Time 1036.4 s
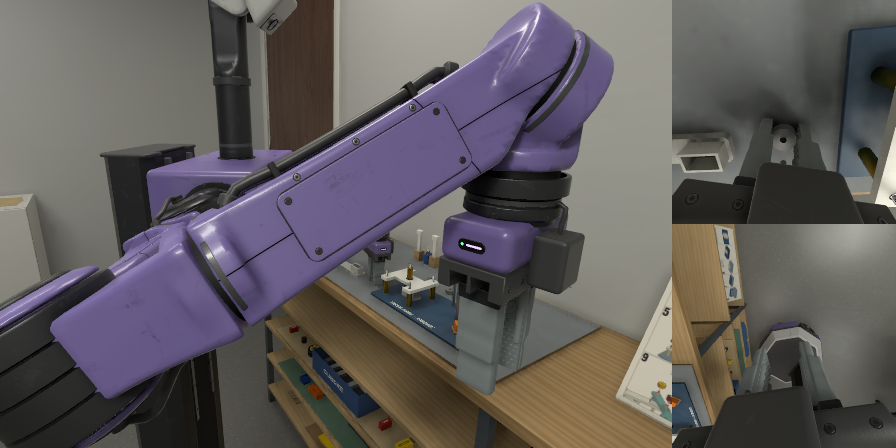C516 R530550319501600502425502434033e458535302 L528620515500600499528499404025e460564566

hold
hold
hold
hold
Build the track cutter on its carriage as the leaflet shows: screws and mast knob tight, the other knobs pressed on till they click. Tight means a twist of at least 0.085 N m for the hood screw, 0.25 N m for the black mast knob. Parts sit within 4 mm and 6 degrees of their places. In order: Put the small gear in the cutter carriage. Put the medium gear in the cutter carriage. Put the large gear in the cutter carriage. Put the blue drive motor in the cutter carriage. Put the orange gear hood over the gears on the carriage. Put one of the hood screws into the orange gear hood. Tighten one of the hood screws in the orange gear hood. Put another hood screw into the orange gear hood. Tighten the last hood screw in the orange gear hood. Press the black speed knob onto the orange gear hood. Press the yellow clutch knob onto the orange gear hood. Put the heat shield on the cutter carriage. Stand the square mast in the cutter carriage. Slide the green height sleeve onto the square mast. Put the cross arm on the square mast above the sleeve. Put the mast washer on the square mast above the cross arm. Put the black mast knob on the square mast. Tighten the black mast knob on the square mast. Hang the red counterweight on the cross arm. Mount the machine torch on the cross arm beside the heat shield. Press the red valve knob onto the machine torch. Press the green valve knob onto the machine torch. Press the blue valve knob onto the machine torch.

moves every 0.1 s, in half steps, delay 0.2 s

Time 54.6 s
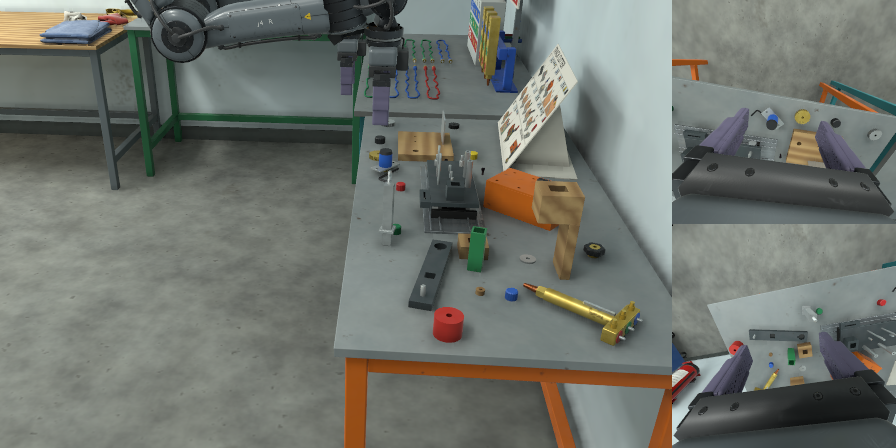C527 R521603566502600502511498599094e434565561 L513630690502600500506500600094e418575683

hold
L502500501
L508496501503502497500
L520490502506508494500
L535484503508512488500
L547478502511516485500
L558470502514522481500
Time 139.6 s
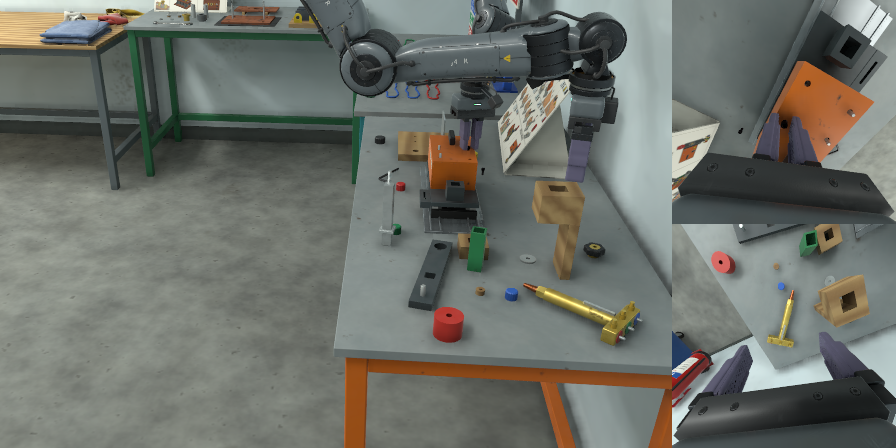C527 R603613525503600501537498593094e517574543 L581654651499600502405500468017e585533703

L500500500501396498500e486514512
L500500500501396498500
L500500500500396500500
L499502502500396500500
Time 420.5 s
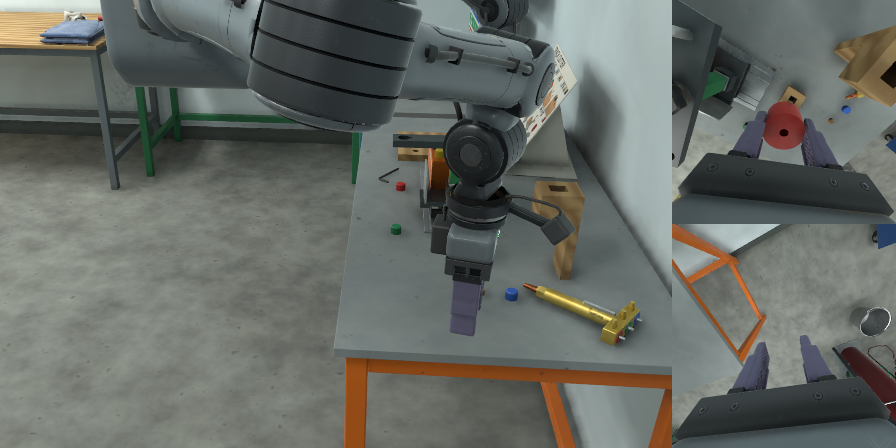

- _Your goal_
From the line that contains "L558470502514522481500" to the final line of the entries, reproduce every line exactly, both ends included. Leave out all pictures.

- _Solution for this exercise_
L558470502514522481500
Time 139.6 s
C527 R603613525503600501537498593094e517574543 L581654651499600502405500468017e585533703

L500500500501396498500e486514512
L500500500501396498500
L500500500500396500500
L499502502500396500500
Time 420.5 s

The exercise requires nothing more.